Bob Dylan, The Complete Album Collection, review
Dylan’s gloriously jagged pursuit of a restless muse
Box sets don’t come bigger than this: all 41 “official” Bob Dylan albums, 14 of them newly remastered, with an additional 2CD compilation of singles and out-takes, and a hardback book of sleevenote prose and poems, track annotations, and so on. If you had to explain the course of western culture in the late 20th century, you could do far worse than simply point to this, the almost complete oeuvre of the era’s most influential artist.
Taken together, the shape of Dylan’s career becomes clearer: not an arc, or even a flow, but a jagged pursuit of a particularly restless muse.
Time and again there are abrupt breaks, with both his own history and the general course of music: the groundbreaking shift from folk to rock; the sudden turn to ascetic, spartan fables while the world around turned psychedelic paisley; the emancipation of country music; the brimstone-breathing Christian preacher; the curatorial unearthing of traditional musical antiquities; and so on, and on.

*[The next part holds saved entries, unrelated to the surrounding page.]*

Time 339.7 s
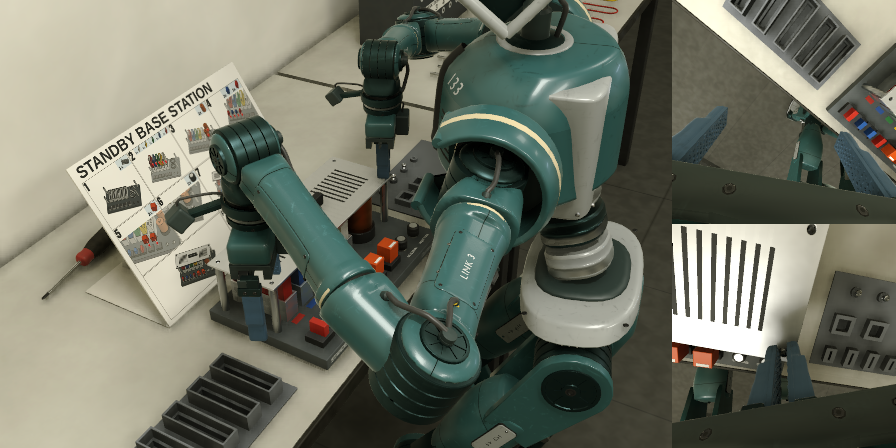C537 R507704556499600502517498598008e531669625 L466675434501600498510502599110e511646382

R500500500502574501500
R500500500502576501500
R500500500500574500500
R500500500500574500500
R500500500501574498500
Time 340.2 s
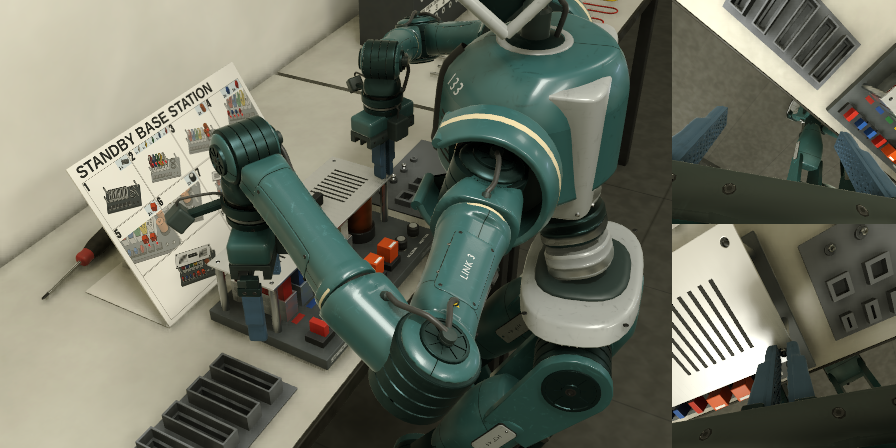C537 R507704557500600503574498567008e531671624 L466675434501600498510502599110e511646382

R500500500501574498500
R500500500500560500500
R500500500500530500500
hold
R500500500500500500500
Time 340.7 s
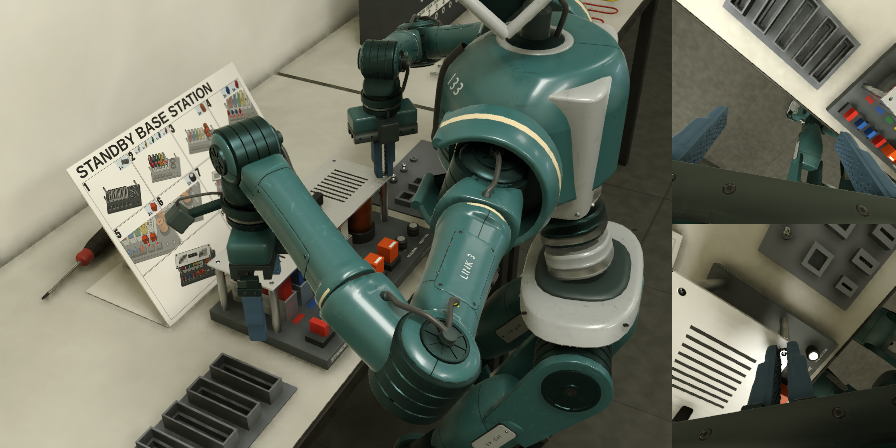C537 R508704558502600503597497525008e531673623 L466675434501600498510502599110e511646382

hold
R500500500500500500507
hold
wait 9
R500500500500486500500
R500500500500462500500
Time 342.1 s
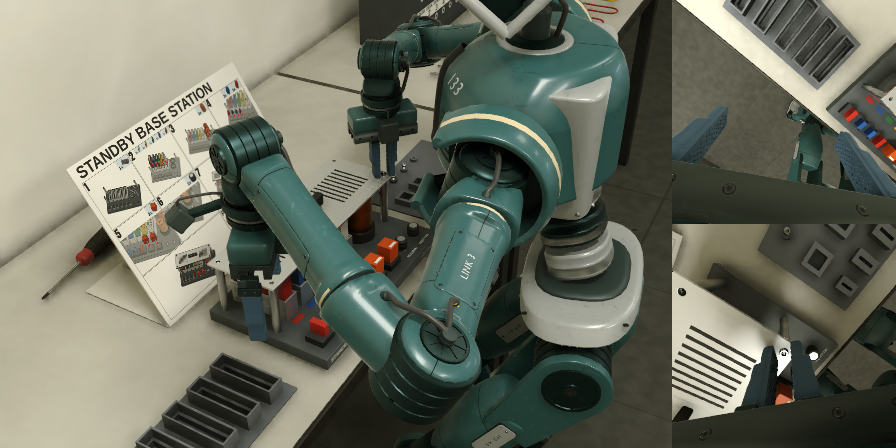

It’s not all good, of course – there are some right stinkers, especially from the Eighties – but the highs are astronomical, floating over the earth observing humanity and transmuting its foibles into allusive, surreal, poetic commentaries that lodge in the collective consciousness.
And even the bad albums have their moments. In truth, I wouldn’t recommend anyone buy the likes of Saved or Dylan & the Dead individually, but they’re acceptable as part of a longer career narrative, providing low-tidemarks against which the grander swells can be better measured.
My only complaint is that the non-inclusion of the Bootleg Series deprives us of at least two major works (“Foot of Pride” and the magnificent “Blind Willie McTell”) – but perhaps they’re waiting for Volume Two.
Download: Blowing in the Wind; Subterranean Homesick Blues; It’s Alright, Ma; Like A Rolling Stone; Visions of Johanna; Knocking on Heaven’s Door; Tangled Up in Blue; etc, etc.